Dopo diverse stagioni dominate da beige, grigio e cammello, la moda sta tornando alla ribalta. Nel 2026, il "dopamine dressing" ritorna protagonista con un'idea semplice: scegliere abiti che ti facciano sentire bene, piuttosto che mimetizzarti con l'ambiente circostante.
Una tendenza nata da un nuovo modo di vestire
Il termine "dopamine dressing" (abbigliamento che stimola la dopamina) è stato reso popolare da Dawnn Karen , una psicologa americana specializzata in moda e docente al Fashion Institute of Technology di New York. Nel suo libro pubblicato nel 2020, esplora il legame tra le nostre scelte di abbigliamento e il nostro stato d'animo. L'idea è diventata particolarmente interessante dopo i lockdown. Mentre per lungo tempo i guardaroba hanno privilegiato il comfort e i colori neutri, le tonalità vivaci hanno gradualmente riconquistato il loro posto nelle collezioni. Ciò riflette il desiderio di leggerezza, di espressione di sé e di un umore positivo da indossare.
Il colore può davvero influenzare il tuo umore?
Bisogna fare attenzione a non semplificare eccessivamente: nonostante il nome evocativo, il concetto di "abbigliamento dopaminergico" non si basa su prove che dimostrino che gli abiti colorati provochino meccanicamente il rilascio di dopamina. La spiegazione più plausibile risiede nel campo della "cognizione incarnata". Questo approccio studia come ciò che indossiamo possa influenzare i nostri pensieri, il nostro comportamento e la nostra percezione di noi stessi.
In breve, un abito può contribuire a creare un determinato stato d'animo, ma non si tratta solo di colore. Si tratta anche di ciò che il capo evoca, di come lo si indossa e delle sensazioni che suscita.
Nel 2026, la moda azzera le lancette dell'orologio.
Il ritorno del "dopamine dressing" si inserisce in un movimento più ampio: quello di una moda che osa di più. Dopo anni di minimalismo discreto, le silhouette si adornano di colori audaci e decisi.
Cappotti arancioni, maglie color lavanda, accessori giallo limone: le tonalità vivaci tornano di moda nelle collezioni e, soprattutto, per le strade. Questa tendenza non si limita alle passerelle. Lo street style la abbraccia con entusiasmo, a volte persino prima che le tendenze vengano annunciate dagli stilisti. Questa ritrovata libertà sartoriale ci permette anche di liberarci dal temuto "non ho niente da mettermi" : il guardaroba diventa un parco giochi, anziché una lista di regole da seguire.
Come adottare un approccio che favorisca la dopamina senza esagerare?
Buone notizie: non è necessario trasformare il proprio guardaroba in un arcobaleno per abbracciare la tendenza. Diverse opzioni permettono di adottarla in modo naturale.
- Prima opzione: puntate su un capo che si faccia notare. Un cappotto dai colori vivaci, una borsa colorata o un paio di scarpe audaci sono sufficienti per ravvivare un outfit neutro. È la soluzione ideale se amate i look equilibrati ma desiderate un tocco in più.
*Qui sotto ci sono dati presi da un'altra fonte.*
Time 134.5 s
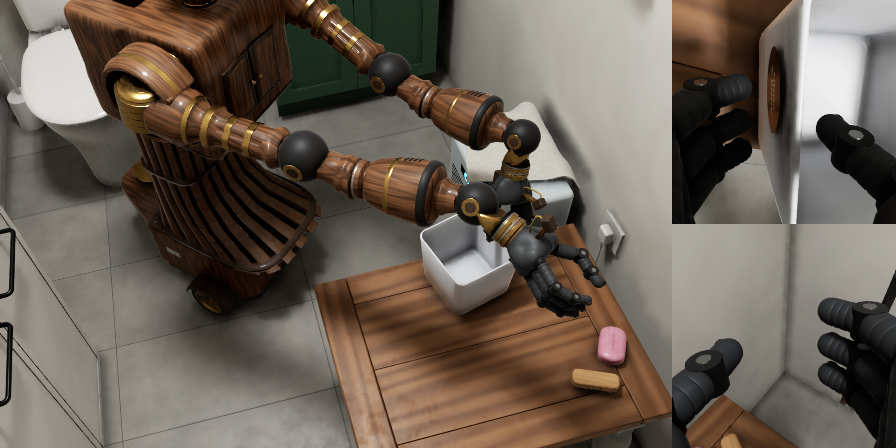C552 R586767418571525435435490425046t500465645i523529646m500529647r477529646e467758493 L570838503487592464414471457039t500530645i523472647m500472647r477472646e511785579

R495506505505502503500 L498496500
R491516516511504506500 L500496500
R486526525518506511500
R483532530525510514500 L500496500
- Seconda opzione: prova il monocromatico. Indossare diversi capi nella stessa tonalità audace potrebbe sembrare eccessivo, ma il risultato è spesso sorprendentemente armonioso. Rimanendo fedeli a una sola gamma di colori, eviti abbinamenti complessi e metti in mostra con orgoglio il tuo stile.
- Terzo consiglio: giocate con le texture. Preferite un look più sobrio? "Vestirsi con stile" non significa necessariamente usare colori sgargianti. Un velluto morbido, una maglia confortevole o un raso luminoso possono creare una sensazione di piacere e dare più carattere a un outfit.
La vera regola: scegli ciò che fa per te
Questo è forse l'aspetto più interessante di questa tendenza. Non esiste una tabella colori universale per la felicità sartoriale. Non devi indossare il giallo perché è considerato allegro, né il rosa perché evoca dolcezza. Se ti senti particolarmente bene con il blu scuro, il bordeaux o tonalità più tenui, questi colori sono perfettamente accettabili.
Il "Dopamine dressing" dà il meglio di sé quando si abbraccia la tendenza anziché limitarsi a seguirla. L'obiettivo non è sostituire un vincolo estetico con una nuova regola, ma mettere al centro le proprie emozioni.
Il "dopamine dressing" non è quindi né una "cura miracolosa" né un "trattamento": è soprattutto un invito a guardare i propri vestiti con occhi diversi. Un capo può essere comodo, valorizzare la figura, esprimere la propria personalità o semplicemente far sorridere quando lo si indossa. E se, domani mattina, l'outfit migliore fosse semplicemente quello che ci fa sentire bene? Dopotutto, la moda può anche essere sinonimo di piacere.